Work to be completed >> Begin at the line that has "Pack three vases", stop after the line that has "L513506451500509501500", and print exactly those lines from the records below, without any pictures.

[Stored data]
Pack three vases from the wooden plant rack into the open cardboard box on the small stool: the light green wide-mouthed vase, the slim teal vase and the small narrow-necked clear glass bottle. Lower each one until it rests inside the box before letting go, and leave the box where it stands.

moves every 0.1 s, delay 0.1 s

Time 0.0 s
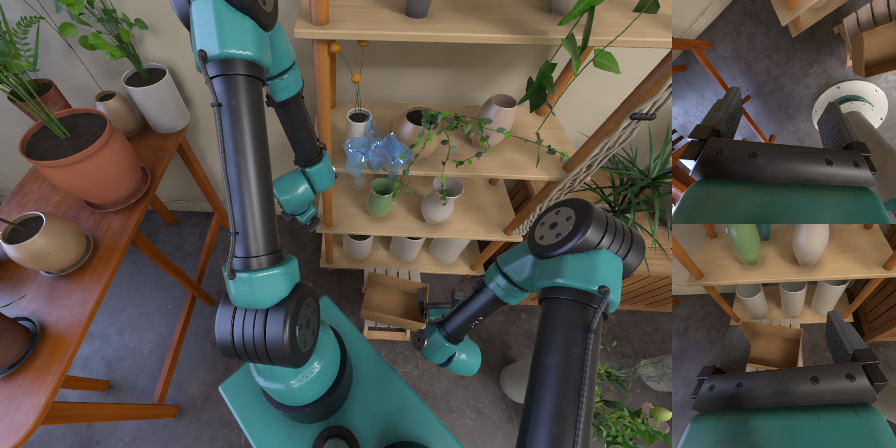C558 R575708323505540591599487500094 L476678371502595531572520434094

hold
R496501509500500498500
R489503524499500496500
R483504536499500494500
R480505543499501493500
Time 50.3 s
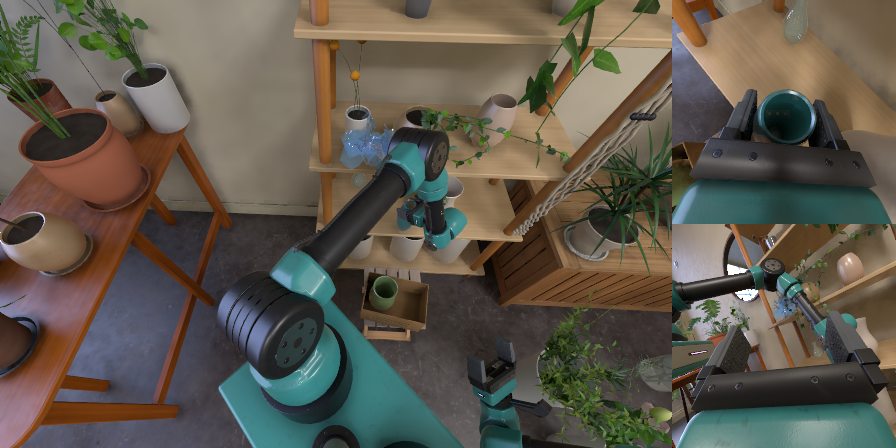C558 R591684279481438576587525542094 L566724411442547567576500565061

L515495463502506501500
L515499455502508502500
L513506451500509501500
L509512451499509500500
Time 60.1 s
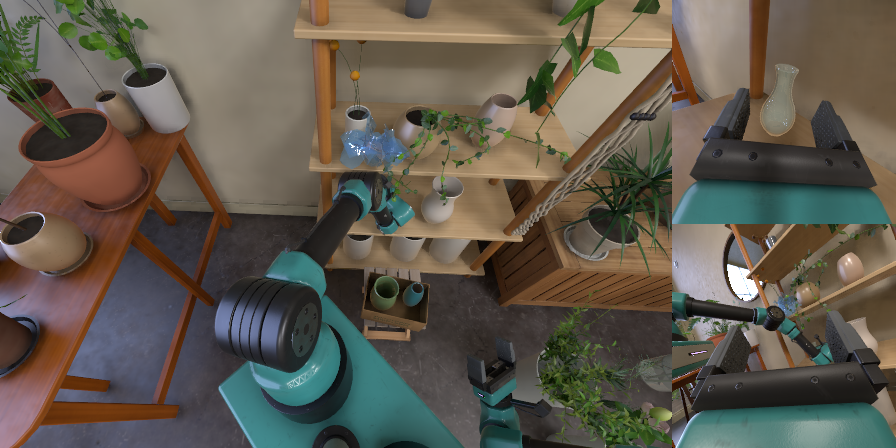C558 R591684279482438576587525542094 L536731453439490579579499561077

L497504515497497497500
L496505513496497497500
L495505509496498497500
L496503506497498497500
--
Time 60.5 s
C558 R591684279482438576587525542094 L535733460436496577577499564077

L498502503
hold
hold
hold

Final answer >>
Pack three vases from the wooden plant rack into the open cardboard box on the small stool: the light green wide-mouthed vase, the slim teal vase and the small narrow-necked clear glass bottle. Lower each one until it rests inside the box before letting go, and leave the box where it stands.

moves every 0.1 s, delay 0.1 s

Time 0.0 s
C558 R575708323505540591599487500094 L476678371502595531572520434094

hold
R496501509500500498500
R489503524499500496500
R483504536499500494500
R480505543499501493500
Time 50.3 s
C558 R591684279481438576587525542094 L566724411442547567576500565061

L515495463502506501500
L515499455502508502500
L513506451500509501500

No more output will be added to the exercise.